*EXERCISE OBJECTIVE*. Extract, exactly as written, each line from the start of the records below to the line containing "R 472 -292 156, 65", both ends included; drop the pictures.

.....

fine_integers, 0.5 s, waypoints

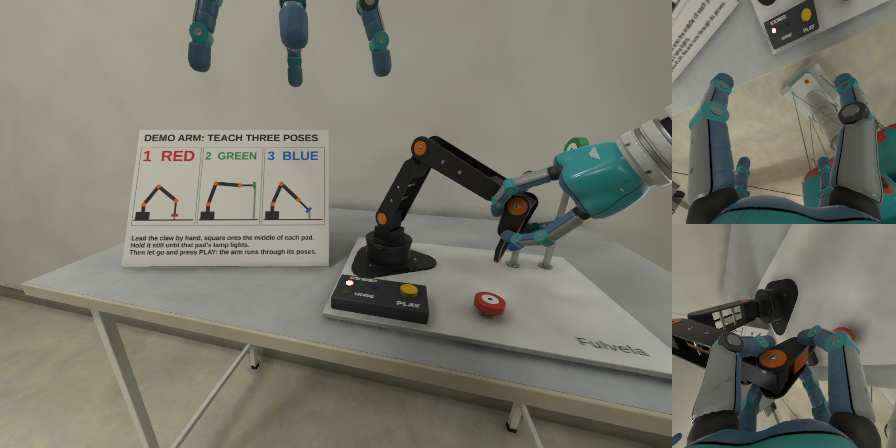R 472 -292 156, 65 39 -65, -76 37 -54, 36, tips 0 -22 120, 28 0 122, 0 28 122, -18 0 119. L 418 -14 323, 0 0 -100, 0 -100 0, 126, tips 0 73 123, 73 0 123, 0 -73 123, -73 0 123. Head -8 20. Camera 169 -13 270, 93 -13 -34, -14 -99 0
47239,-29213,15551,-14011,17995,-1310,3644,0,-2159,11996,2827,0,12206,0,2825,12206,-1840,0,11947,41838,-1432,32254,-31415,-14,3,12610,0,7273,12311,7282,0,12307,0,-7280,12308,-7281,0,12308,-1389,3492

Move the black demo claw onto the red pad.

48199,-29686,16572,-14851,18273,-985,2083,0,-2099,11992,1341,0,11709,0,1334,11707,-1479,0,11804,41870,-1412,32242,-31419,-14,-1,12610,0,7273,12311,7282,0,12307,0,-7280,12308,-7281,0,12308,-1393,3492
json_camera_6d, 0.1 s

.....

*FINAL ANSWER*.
fine_integers, 0.5 s, waypoints

R 472 -292 156, 65 39 -65, -76 37 -54, 36, tips 0 -22 120, 28 0 122, 0 28 122, -18 0 119. L 418 -14 323, 0 0 -100, 0 -100 0, 126, tips 0 73 123, 73 0 123, 0 -73 123, -73 0 123. Head -8 20. Camera 169 -13 270, 93 -13 -34, -14 -99 0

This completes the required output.